校長からの「口止め」 証言できない娘 学校は性被害を隠蔽したのか
毎日新聞 2025/6/9 11:00(最終更新 6/9 11:00) 有料記事 2205文字
「学校や町教委は体質を改めてほしい」と訴える母親=群馬県内で2025年4月23日午後3時54分、湯浅聖一撮影
「口外しないですよね」。校長の言葉に母親は耳を疑った。
群馬県邑楽(おうら)郡の町立中学校で1月に女子生徒にわいせつな行為をしたとして、学習支援員だった男性(69)が逮捕された。
学校や町の教育委員会による隠蔽(いんぺい)ともとれる対応に、上位組織の県教委が動き出した。
母親は疑問を投げかける。

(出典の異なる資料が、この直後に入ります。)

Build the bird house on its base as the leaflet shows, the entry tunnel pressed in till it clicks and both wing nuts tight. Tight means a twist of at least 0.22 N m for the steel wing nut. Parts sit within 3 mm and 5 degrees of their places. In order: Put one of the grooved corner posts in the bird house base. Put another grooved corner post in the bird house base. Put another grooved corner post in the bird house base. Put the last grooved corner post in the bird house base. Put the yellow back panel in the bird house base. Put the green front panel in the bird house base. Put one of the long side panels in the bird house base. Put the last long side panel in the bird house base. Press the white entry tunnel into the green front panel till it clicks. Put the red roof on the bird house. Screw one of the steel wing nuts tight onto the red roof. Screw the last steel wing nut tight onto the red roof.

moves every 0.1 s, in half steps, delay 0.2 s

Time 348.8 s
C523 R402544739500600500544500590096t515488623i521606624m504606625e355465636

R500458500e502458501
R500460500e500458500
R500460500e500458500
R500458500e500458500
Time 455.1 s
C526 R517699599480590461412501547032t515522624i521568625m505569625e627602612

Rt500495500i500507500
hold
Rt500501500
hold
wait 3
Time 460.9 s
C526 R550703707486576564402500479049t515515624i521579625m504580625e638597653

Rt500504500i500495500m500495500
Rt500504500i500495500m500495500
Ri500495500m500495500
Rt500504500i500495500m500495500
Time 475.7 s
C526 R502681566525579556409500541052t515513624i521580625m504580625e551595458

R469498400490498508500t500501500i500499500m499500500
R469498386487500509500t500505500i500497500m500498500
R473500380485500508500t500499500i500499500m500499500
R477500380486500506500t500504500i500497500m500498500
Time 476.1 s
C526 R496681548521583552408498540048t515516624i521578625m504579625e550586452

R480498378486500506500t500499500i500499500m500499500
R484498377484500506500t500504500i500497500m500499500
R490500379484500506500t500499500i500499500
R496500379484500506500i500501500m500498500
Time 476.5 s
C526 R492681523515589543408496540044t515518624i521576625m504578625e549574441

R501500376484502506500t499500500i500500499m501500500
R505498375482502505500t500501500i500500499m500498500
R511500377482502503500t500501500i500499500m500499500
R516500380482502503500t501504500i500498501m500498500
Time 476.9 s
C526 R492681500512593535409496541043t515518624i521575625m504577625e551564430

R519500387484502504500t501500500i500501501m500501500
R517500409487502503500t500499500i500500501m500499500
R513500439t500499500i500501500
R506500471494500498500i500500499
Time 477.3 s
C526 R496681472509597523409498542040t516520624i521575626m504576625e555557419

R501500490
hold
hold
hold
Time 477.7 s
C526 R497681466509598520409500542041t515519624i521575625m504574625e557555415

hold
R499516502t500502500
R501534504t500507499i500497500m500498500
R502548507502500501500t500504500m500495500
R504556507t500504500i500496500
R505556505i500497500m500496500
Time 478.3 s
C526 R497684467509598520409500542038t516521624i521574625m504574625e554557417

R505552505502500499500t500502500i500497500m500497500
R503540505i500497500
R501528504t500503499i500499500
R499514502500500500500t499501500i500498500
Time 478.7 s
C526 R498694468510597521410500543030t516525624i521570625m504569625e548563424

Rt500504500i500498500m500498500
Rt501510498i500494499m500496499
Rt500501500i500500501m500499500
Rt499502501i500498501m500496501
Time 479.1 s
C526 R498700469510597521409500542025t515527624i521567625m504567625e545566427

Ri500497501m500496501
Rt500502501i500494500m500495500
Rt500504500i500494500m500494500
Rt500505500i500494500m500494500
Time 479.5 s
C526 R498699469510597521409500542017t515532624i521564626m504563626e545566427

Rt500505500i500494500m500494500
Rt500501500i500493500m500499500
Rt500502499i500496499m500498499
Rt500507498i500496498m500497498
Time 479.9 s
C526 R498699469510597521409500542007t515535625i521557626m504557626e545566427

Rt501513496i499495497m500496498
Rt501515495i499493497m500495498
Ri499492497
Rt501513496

「学校は子どもを守る場所ではないのですか」
<主な内容> ・「見逃し」から被害拡大 ・「かわいらしい」「勘違い」
・フジテレビと重なる教育委員会
「受験期に騒がれても困る」
きっかけは目撃情報だった。
1月22日、「準備室」と呼ばれる校内の小部屋で、学習支援員の男性が生徒と二人きりでいるのを教員が見つけた。
「何もしていない」
学校の聴取に男性はわいせつ行為を否定した。
ただ、生徒は被害を申告し、学校は母親に連絡した。
「受験期に騒がれても困る」「マスコミはこういう話が好きじゃないですか」
面会した校長は母親に「口止め」ともとれる依頼をしてきた。
校長はかつて生徒の兄の学級担任を務め、信頼できる人物だと思っていた。それだけに母親は二重のショックを受けた。
「証言できない」を利用か
生徒は過去の心理的な要因などで言葉が出なくなる「緘黙(かんもく)症」という病気を患っていた。
男性は教員を定年退職後、学習支援員として再任用された。生徒への授業は筆談でのやり取りが中心だった。
学校は町教委に報告したものの、両者とも警察には通報しなかった。
「対応を協議する」「事実確認に時間を要する」との理由だった。